A slurry test is pretty simple. You take a soil sample add enough distilled water to make the mixture liquid. Let it sit for 15 min or so then test the solution. Fresh distilled water is absolutely necessary to get accurate results. Try to get your sample from around the feeder roots up top. You could take both PH and EC/PPM. Keep in mind that EC/PPM of organic soil is up to interpretation because an EC meter measures total conductivity. It can’t tell the difference between insoluble and soluble nutrients or measure the balance of nutrients.
Which blend of Gaia green? Most of them have some micros in them. I’m just trying to get the whole picture of your grow so we can find the root cause of your problems. Often times when you see a deficiency develop there are plenty of nutes in the soil, but some other factor is preventing the plant from utilizing those nutes.
Test for both. When the PH is out of range in the medium nutrient uptake will suffer. PPMs Too high and the plant will suffer. For the slurry test take equal parts of the medium and distilled water, make sure the soil came from around the root zone (lower middle of the bag/pot) mix the 2 thoroughly and let it rest for about 30 minutes. Strain this through a coffee filter and test the PPMs and PH in the liquid
I don’t think you have an insect/ pest problem. Insects will infest sick plants but they don’t produce symptoms like your plant is showing. Most insect pests don’t come indoors when there are plenty of plants outdoors that are easier to get to.
There looks like a couple of issues.
The brown patches on the leaves could be a lack of nutrients or too much nutrients.
The leaves turning brown and grey-green color look like root rot from poor drainage.
The purple patch on the new leaves could be coloration or fungus.
Do you have any perlite in the potting mix?
How well does the potting mix drain?
Are you growing in plastic or material pots?
If you don’t have perlite in the mix, maybe add some (about 20-30% by volume, not weight) and see if it helps. NB Make sure the perlite is wet before you use it because it has a fine dust in it that can damage your lungs.

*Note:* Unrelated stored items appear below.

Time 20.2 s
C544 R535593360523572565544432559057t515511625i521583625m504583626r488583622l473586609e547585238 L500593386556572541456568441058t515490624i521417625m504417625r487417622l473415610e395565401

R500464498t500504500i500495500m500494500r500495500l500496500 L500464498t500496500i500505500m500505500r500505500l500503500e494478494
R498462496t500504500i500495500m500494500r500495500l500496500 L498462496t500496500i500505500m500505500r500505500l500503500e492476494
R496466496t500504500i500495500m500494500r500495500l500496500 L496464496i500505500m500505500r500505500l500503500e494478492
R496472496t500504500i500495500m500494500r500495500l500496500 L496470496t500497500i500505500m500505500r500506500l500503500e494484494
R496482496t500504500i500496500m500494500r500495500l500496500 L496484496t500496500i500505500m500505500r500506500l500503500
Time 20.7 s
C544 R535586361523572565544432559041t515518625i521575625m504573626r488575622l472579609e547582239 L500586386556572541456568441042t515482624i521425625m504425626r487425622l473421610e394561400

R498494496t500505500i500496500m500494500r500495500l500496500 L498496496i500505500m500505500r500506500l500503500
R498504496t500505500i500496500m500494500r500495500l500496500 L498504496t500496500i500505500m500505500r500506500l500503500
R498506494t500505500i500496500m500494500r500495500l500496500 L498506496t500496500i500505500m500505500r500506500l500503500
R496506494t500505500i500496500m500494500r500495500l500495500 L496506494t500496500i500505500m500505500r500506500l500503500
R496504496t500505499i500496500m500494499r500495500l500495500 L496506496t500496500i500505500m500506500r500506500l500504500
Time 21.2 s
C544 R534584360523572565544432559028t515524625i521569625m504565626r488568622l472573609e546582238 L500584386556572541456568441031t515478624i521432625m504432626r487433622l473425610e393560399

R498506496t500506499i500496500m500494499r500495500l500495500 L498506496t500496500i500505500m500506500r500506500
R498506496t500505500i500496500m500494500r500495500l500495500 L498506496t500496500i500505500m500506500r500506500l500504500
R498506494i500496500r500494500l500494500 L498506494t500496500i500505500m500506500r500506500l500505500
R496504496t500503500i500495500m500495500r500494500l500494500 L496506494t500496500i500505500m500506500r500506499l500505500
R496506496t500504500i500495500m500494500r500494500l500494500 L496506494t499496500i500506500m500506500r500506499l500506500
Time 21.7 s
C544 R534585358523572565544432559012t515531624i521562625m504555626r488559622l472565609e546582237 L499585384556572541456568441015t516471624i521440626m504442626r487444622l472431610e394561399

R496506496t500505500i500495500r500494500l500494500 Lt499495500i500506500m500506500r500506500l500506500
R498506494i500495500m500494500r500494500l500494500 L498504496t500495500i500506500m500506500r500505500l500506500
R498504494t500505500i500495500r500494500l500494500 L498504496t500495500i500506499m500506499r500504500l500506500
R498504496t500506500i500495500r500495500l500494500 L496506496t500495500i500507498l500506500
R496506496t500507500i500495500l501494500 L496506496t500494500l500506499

Only water when the top inch of potting mix is dry. Stick your finger in the potting mix a couple of inches and if it’s damp, don’t water them.
Good potting mix will allow water to drain through within a few seconds of being watered. If water is sitting on the top for a minute or so, then it’s not draining well.
How long is the potting mix made up for before you use it?
If you are buying new bags and using it straight away, it might be releasing too many nutrients and burning them. Maybe buy a few bags and let it sit in the bags for 6 months and try again.